(Dow Jones) Break out the stogies. Congressional leaders are moving debate over financial overhaul into the proverbial smoke-filled back room.

The outcome of those negotiations to reconcile competing overhaul bills passed by the Senate and House will affect a host of financial stocks, from banks to insurers to credit-card processors.

For investors, the frustrating part will be that the process is so opaque. There will be some public meetings of the conference committee working on the legislation, but the real negotiations will happen behind closed doors.

And while some aspects of the talks will likely leak, there won't be a level playing field for information that could affect share prices. That could give some investors a trading advantage and fuel share-price volatility.

How will companies be affected? For banks, there are a few big, unresolved issues to watch. It is widely expected that a provision forcing banks to spin off derivatives-trading businesses will be watered down or pulled completely. The administration, a number of regulators and big banks like J.P. Morgan Chase oppose it.

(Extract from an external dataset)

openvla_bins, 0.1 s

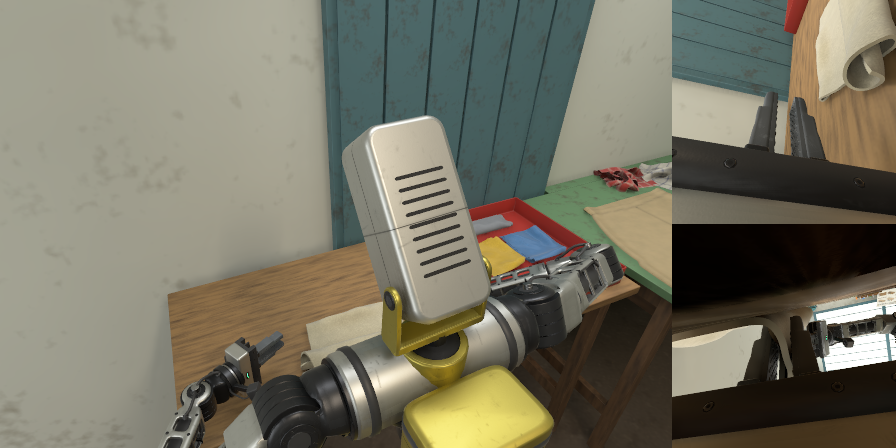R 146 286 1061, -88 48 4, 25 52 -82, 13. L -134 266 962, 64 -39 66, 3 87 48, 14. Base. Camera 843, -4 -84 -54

The outcome of a separate provision backed by Sen. Susan Collins to beef up bank capital is tougher to call. If she digs in her heels, banks may lose, because Sen. Collins was one of only four Republicans to vote for the financial-overhaul legislation.

Meanwhile, big question marks still hang over a ban on proprietary trading by banks, the so-called Volcker rule. As included in the Senate bill, the provision doesn't clearly define proprietary trading versus, say, market making. Nor does it make clear if trading in instruments like government securities or mortgage-backed bonds backed by the government would be exempt.

Just how painful such a provision could be depends on where the conference committee draws the lines. For example, which hedge-fund and private-equity holdings would banks have to divest and how much time would they have to do so? But the bottom line, as a note from Sanford C. Bernstein analysts said Friday, is that the final bill will likely include some version of the Volcker rule.

The congressional wrangling could also affect insurers like Prudential Financial and MetLife, given their banking or thrift units. The insurers have argued that Congress didn't intend to rope them into the Volcker rule, but so far, efforts to exclude them haven't flown. That said, insurers have a degree of Senate support for a carve-out.

There is also uncertainty, for example, as to whether an amendment pushed by Sen. Richard Durbin on credit-card interchange fees was intended to also extend regulatory oversight to other card fees. A spokesman for the senator said that wasn't his intention. But if that isn't spelled out, investors will be concerned about the potential impact on card processors like Visa and MasterCard and card issuers like American Express.